Posted on:2019-10-22Degree:Ph.DType:Dissertation
University:The University of Wisconsin - MadisonCandidate:Gong, Grace XunFull Text:PDF
GTID:1479390017989560Subject:Economics
Abstract/Summary:
Chapter 2: This chapter studies the emergence of middlemen (intermediation) and its consequences for welfare and redistribution. In Rubinstein and Wolinsky's seminal model on intermediation, middlemen only create value when they have an exogenous advantage in their search speed. I show that this result depends critically on the restriction that middlemen can only carry indivisible quantities of goods.
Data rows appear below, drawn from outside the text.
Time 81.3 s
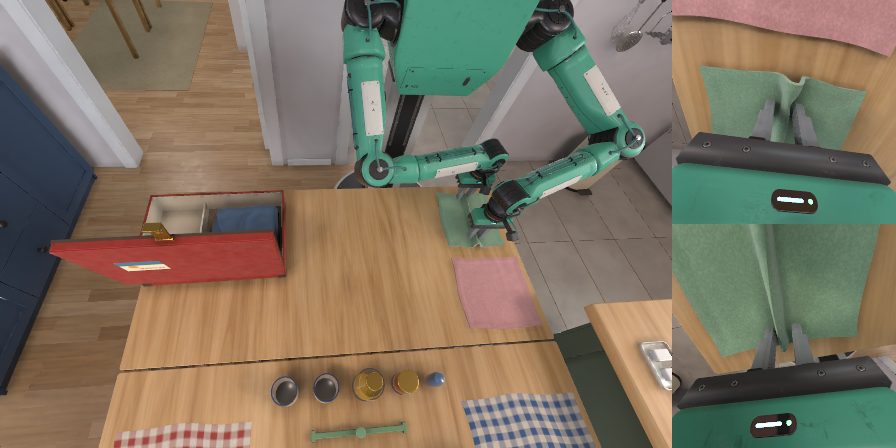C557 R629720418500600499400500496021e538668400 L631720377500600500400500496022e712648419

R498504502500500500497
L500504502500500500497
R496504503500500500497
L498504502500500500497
Taking into account the intensive margin of production and allowing them to carry divisible quantities, middlemen with comparatively high bargaining power can create value even when they have a disadvantage in their search cost. While the presence of middlemen can improve welfare, equilibria remain suboptimal due to search and participation externalities. I describe a multi-instrument tax-subsidy scheme that controls participation levels by producers and middlemen and restores efficiency.;Chapter 3: This chapter studies the relationships between money and middlemen both serving as critical market institutes to facilitate trades with frictions. Focusing on the middlemen who are good at enforcing repayment from buyers, I find that money and middlemen can be substitutes and complements: when credit condition is poor in retail market for trades between sellers and buyers, middlemen and money become substitutes and inflation encourages the use of repayment; when credit condition is poor in the wholesale market for trades between sellers and middlemen, middlemen and money become complements and inflation discourages repayment. While the existence of middlemen with advantage at enforcing repayment mitigates buyers' payment friction in retail market, buyers can be better or worse off with middlemen depending on the level of inflation.;Chapter 4: This chapter studies long-run effect of inflation on employment and investment in a new monetarist model with a frictional labor market, and a frictional goods market with different market structures. Higher inflation leads to higher unemployment, less capital accumulation and fewer firm entry. These effects are robust to goods market structures. It is shown that unemployment benefits lead to more unemployment, less rm entry and less capital. However, depending on the market structure, active firms may become larger or smaller. The model is tractable and delivers many analytic results.